The High School on SI statewide fan vote for New Jersey's best boys basketball performance of the week. SI editors nominate eight players from across all NJSIAA sections; anyone can vote with no account, and the ballot closes Sunday at 11:59 p.m. Pacific — one day earlier than the statewide football polls.

Run by: High School on SI / SBLive Sports Cadence: weekly Vote cap: Unlimited — no per-period cap posted; automated votes disqualified
Thematic photo for New Jersey High School Boys Basketball Player of the Week showing New Jersey High School Boys Basketball Player of the Week voting workflow

Disclosure: buyvotescontest.com is a vote-promotion service. This is independent, informational coverage of a public contest run by a third party; we are not affiliated with the organizer. Where our own services are relevant they are clearly labeled, and the contest's official rules always take precedence.

The thing this poll does not tell you — and why it matters

SI does not publish raw vote totals for the New Jersey boys basketball Player of the Week. You get the winner's name; you don't get the margin, the runner-up's percentage, or any number that tells you how tight the race actually was. That absence shapes everything about how to run a campaign here.

For comparison: the Dallas / North Texas football poll produced a documented 54.77% — one school clearly consolidated while the others split. For New Jersey basketball, there is no equivalent public record. The practical consequence is that you cannot benchmark what "winning" looks like in vote terms. You are running against an unknown number, with eight nominees, over about four days.

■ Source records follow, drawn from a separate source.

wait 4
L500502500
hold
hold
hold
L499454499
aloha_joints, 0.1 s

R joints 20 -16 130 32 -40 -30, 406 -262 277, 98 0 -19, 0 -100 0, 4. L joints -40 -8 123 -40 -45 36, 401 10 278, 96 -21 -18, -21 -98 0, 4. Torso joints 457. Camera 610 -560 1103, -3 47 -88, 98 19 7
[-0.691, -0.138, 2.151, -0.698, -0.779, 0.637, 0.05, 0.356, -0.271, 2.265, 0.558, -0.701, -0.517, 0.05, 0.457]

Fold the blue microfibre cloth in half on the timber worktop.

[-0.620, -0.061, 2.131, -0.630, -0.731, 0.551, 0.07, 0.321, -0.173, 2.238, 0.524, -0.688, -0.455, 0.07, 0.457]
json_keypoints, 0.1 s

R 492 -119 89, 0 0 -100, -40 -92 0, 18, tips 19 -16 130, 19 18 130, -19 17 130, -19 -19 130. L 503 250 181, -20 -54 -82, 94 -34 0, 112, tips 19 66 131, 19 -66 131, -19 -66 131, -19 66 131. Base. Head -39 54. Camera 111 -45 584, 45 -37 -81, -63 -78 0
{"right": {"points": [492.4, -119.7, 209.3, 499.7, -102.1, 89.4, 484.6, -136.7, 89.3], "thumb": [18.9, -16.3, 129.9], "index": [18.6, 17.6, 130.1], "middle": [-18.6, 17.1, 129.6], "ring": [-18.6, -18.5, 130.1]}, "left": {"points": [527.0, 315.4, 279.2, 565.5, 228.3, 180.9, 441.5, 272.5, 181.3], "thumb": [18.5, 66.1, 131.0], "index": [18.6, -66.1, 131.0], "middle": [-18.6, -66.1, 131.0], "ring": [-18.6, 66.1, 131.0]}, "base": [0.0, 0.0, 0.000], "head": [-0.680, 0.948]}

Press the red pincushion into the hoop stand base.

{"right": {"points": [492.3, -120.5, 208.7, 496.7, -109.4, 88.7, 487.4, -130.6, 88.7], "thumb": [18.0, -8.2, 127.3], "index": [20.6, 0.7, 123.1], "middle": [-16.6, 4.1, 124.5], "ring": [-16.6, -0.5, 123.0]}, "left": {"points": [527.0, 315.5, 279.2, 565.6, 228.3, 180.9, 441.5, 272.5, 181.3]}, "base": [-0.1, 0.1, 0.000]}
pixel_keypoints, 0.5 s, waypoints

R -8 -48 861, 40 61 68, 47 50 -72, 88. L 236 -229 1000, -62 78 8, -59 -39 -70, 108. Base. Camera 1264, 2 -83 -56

Eight nominees is wider than most SI regional polls. On the January 20, 2025 ballot, the field covered eight different schools from Bergen, Hudson, Monmouth, Middlesex, Somerset, and Union counties, plus two non-public programs. No section had two nominees. That distribution matters because it means no single school's fan base is dominant by default — every week, eight communities are splitting the vote, and the one that turns out hardest wins. Simple math, but the implication is real: a small school with a tight network can win any week it shows up.

The January 20, 2025 ballot: eight schools, six counties

The confirmed ballot for the week of January 20, 2025 is the clearest factual record available for this poll. Eight nominees:

NomineeSchoolCounty
William BrunsonRutgers PrepSomerset (Non-Public)
Angel CastellanoHarrison HSHudson
Johnny ChanameLyndhurst HSBergen
Micah GordonPlainfield HSUnion
Xzavier HolleyAcademy Charter SchoolNon-Public
Sam JonesSayreville HSMiddlesex
Malik MyattLife Center AcademyNon-Public
JoJo NewellHenry Hudson RegionalMonmouth

Read the geography. Bergen, Hudson, Monmouth, Middlesex, Union, Somerset — these are six counties spread across North, Central, and Shore regions of the state. And two of the eight nominees are from non-public programs: Rutgers Prep (Franklin Township) and Life Center Academy (Burlington County), which play under Non-Public classifications, not the standard NJSIAA sectional structure their public counterparts compete in.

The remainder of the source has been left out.